Organizers: Edwin R. Hancock (Univ. of York, UK), Vittorio Murino (IIT, Italy), Marcello Pelillo (Univ. of Venice, Italy), Richard Wilson (Univ. of York, UK)
Duration: full day
Abstract: The presentation will revolve around two main themes, which basically correspond to the two fundamental questions that arise when abandoning the realm of vectorial, feature-based representations, namely: How can one obtain suitable similarity information from data representations that are more powerful than, or simply different from, the vectorial. How can similarity information be used in order to perform learning and classification tasks ? We shall assume no pre-existing knowledge of similarity-based techniques by the audience, thereby making the tutorial self- contained and understandable by a non-expert. The tutorial will commence with a clear overview of the basics of how dissimilarity data arise, and how it can be characterized as a prerequisite to analysis. We will focus in detail on the differences between Euclidean and non-Euclidean dissimilarities, and in particular the causes of non-Euclidean artifacts, how to test for them and when possible correct for them. With the basic definitions of dissimilarity to hand, we will move on to the topic of analysis in the dissimilarity domain, we will commence by showing how to derive dissimilarities for non- vectorial data, how to impose geometricity on such data via embedding and how to learn in the dissimilarity domain. Finally, we will illustrate how these ideas can be utilised in the computer vision domain with particular emphasis on the dissimilarity representation of shape.
Outline:
- Introduction to similarity-based pattern recognition
- Vector-space, distance and similarity
- Euclidean embedding techniques (standard methods, MDS etc)
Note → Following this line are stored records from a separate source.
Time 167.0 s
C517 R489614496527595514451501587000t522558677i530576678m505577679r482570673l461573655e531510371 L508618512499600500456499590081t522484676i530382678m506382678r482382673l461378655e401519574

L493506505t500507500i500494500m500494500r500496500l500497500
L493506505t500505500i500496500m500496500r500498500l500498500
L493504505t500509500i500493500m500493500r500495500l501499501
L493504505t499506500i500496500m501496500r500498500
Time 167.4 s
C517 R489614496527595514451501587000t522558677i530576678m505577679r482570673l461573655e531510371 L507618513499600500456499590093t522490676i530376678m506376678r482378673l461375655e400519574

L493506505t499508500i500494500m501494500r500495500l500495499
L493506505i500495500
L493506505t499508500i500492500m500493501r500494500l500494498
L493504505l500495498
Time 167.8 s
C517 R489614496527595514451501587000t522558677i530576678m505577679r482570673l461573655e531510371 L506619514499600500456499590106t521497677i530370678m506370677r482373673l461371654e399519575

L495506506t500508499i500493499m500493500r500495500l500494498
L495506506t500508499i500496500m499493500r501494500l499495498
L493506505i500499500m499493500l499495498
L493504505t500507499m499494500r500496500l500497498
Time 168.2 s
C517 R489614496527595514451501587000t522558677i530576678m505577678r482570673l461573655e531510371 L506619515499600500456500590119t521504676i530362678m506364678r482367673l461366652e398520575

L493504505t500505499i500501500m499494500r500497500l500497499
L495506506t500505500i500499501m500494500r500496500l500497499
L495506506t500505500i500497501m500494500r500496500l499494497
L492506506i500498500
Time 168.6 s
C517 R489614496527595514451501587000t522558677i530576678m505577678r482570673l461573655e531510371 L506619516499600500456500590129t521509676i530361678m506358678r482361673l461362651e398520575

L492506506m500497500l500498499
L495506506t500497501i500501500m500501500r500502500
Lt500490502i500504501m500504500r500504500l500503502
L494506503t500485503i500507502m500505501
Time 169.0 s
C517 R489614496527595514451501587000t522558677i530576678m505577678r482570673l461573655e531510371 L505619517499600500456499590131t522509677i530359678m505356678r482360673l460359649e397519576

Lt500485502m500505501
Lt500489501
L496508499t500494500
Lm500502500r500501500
- Non-Euclidean data (causes, tests, corrections)
- Non-Euclidean embedding techniques (spherical embeddings)
- Deriving similarities for non-vectorial data
- Hybrid generative/discriminative classification
- Generative kernels
- Information theoretic kernels
- Imposing geometricity on non-geometric similarities
- Structure preserving embeddings (random walks, zeta functions, path and cycle based methods)
- Complexity level characterizations of relational structures
- Algorithms on embedded dissimilarity data ( graph and hypergraph matching, clustering and feature selection)
- Learning with non-(geo)metric similarities
- Game-theoretic models of pattern recognition
- Polymatrix games and contextual pattern recognition
- Evolutionary games and data clustering
- Applications to problems in shape analysis (MRI image analysis, renal carcinoma diagnosis)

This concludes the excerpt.